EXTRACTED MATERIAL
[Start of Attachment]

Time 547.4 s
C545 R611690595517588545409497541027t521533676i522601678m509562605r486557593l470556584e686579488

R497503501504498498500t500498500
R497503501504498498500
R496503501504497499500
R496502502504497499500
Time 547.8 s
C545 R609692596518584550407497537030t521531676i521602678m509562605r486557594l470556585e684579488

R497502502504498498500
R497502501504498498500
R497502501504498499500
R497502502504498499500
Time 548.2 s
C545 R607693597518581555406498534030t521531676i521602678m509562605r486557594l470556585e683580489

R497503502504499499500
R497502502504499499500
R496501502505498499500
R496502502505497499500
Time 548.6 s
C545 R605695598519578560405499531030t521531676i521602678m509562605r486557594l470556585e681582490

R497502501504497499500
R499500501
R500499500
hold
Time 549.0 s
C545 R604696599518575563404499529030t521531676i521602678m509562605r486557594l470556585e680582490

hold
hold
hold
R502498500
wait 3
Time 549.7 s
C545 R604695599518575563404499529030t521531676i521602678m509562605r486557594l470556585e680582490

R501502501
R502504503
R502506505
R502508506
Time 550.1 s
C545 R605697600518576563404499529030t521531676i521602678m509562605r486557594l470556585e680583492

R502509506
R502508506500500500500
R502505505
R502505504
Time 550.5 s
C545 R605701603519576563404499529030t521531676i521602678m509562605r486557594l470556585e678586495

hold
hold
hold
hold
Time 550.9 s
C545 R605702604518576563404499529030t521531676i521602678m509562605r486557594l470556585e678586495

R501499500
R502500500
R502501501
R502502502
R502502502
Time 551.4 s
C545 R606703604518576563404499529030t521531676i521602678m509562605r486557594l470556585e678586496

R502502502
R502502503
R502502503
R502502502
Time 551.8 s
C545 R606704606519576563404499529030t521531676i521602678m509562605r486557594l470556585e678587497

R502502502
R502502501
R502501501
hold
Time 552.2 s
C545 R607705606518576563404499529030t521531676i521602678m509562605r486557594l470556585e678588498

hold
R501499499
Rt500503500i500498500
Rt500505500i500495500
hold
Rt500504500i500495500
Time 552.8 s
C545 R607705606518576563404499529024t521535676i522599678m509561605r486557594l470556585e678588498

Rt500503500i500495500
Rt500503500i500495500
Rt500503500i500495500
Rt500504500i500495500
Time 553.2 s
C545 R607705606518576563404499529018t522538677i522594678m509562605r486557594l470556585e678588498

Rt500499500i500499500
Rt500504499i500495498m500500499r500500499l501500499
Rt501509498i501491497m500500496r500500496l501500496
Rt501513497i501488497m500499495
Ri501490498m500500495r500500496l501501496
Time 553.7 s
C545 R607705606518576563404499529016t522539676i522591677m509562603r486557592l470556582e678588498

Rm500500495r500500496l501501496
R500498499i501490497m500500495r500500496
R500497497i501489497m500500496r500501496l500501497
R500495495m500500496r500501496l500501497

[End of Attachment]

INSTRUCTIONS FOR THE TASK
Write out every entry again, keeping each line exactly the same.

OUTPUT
Time 547.4 s
C545 R611690595517588545409497541027t521533676i522601678m509562605r486557593l470556584e686579488

R497503501504498498500t500498500
R497503501504498498500
R496503501504497499500
R496502502504497499500
Time 547.8 s
C545 R609692596518584550407497537030t521531676i521602678m509562605r486557594l470556585e684579488

R497502502504498498500
R497502501504498498500
R497502501504498499500
R497502502504498499500
Time 548.2 s
C545 R607693597518581555406498534030t521531676i521602678m509562605r486557594l470556585e683580489

R497503502504499499500
R497502502504499499500
R496501502505498499500
R496502502505497499500
Time 548.6 s
C545 R605695598519578560405499531030t521531676i521602678m509562605r486557594l470556585e681582490

R497502501504497499500
R499500501
R500499500
hold
Time 549.0 s
C545 R604696599518575563404499529030t521531676i521602678m509562605r486557594l470556585e680582490

hold
hold
hold
R502498500
wait 3
Time 549.7 s
C545 R604695599518575563404499529030t521531676i521602678m509562605r486557594l470556585e680582490

R501502501
R502504503
R502506505
R502508506
Time 550.1 s
C545 R605697600518576563404499529030t521531676i521602678m509562605r486557594l470556585e680583492

R502509506
R502508506500500500500
R502505505
R502505504
Time 550.5 s
C545 R605701603519576563404499529030t521531676i521602678m509562605r486557594l470556585e678586495

hold
hold
hold
hold
Time 550.9 s
C545 R605702604518576563404499529030t521531676i521602678m509562605r486557594l470556585e678586495

R501499500
R502500500
R502501501
R502502502
R502502502
Time 551.4 s
C545 R606703604518576563404499529030t521531676i521602678m509562605r486557594l470556585e678586496

R502502502
R502502503
R502502503
R502502502
Time 551.8 s
C545 R606704606519576563404499529030t521531676i521602678m509562605r486557594l470556585e678587497

R502502502
R502502501
R502501501
hold
Time 552.2 s
C545 R607705606518576563404499529030t521531676i521602678m509562605r486557594l470556585e678588498

hold
R501499499
Rt500503500i500498500
Rt500505500i500495500
hold
Rt500504500i500495500
Time 552.8 s
C545 R607705606518576563404499529024t521535676i522599678m509561605r486557594l470556585e678588498

Rt500503500i500495500
Rt500503500i500495500
Rt500503500i500495500
Rt500504500i500495500
Time 553.2 s
C545 R607705606518576563404499529018t522538677i522594678m509562605r486557594l470556585e678588498

Rt500499500i500499500
Rt500504499i500495498m500500499r500500499l501500499
Rt501509498i501491497m500500496r500500496l501500496
Rt501513497i501488497m500499495
Ri501490498m500500495r500500496l501501496
Time 553.7 s
C545 R607705606518576563404499529016t522539676i522591677m509562603r486557592l470556582e678588498

Rm500500495r500500496l501501496
R500498499i501490497m500500495r500500496
R500497497i501489497m500500496r500501496l500501497
R500495495m500500496r500501496l500501497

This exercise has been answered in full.